ALE is commonly conducted either through serial passaging or using a chemostat. Due to time and resource constraints, our team has opted for serial passaging in favor of its straightforwardness. Serial passing involves manually transferring culture to new media with gradually increasing levels of stress. In our case, given the growth rate of our strain, culture was transferred every two days to new media where the concentration of glucose decreased for each subsequent passage. The most common approach involves culturing and passaging of strains with flasks. This allows for larger volume, but is manually challenging due to the requirement of a large number of flasks given our need to pass multiple strains. The approach we decided on was to use 96 well culture plates with a multichannel pipette for transferring. This method would be more convenient to conduct, and allow us to run multiple populations in parallel, but it risks a smaller volume for ALE.

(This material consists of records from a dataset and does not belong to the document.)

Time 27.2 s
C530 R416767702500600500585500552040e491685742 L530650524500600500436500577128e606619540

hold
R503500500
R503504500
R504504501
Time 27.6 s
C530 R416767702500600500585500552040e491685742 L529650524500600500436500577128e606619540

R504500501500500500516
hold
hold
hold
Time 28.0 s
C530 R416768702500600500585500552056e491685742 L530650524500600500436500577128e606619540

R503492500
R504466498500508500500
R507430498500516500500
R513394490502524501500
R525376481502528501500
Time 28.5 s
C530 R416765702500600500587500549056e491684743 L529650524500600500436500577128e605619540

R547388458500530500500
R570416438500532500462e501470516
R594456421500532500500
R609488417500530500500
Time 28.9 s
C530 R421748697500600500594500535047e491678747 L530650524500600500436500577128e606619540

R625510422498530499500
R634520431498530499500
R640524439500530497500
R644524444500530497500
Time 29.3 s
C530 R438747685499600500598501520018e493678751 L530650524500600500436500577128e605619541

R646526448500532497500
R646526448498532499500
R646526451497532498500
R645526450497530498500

As per the original paper, the serial transfer procedure is conducted as follows.Their engineered strain grew in rich media for 36 days with continuous passing. The strain was then subjected to minimal media (M9) containing threonine and supplemented with 250mM of methanol. The stressor for their experiment, threonine, was decreased in concentration from 10mM to 2mM in a period of 70 days.

We adapted their methodology to our experiment. Our stressor will be decreasing glucose for each subsequent passage. Starting with regular M9 media with 4g/L of glucose, it was decreased by 0.36g/L each passage for a total of 10 passages to a final glucose concentration of 0.4g/L. To identify the strain that grew fastest, colonies were isolated through plating and cultured overnight in the same conditions. An OD600 reading was taken to identify the colonies that grew fastest. Sequencing was done on the fastest growing colony to identify the mutations that took place.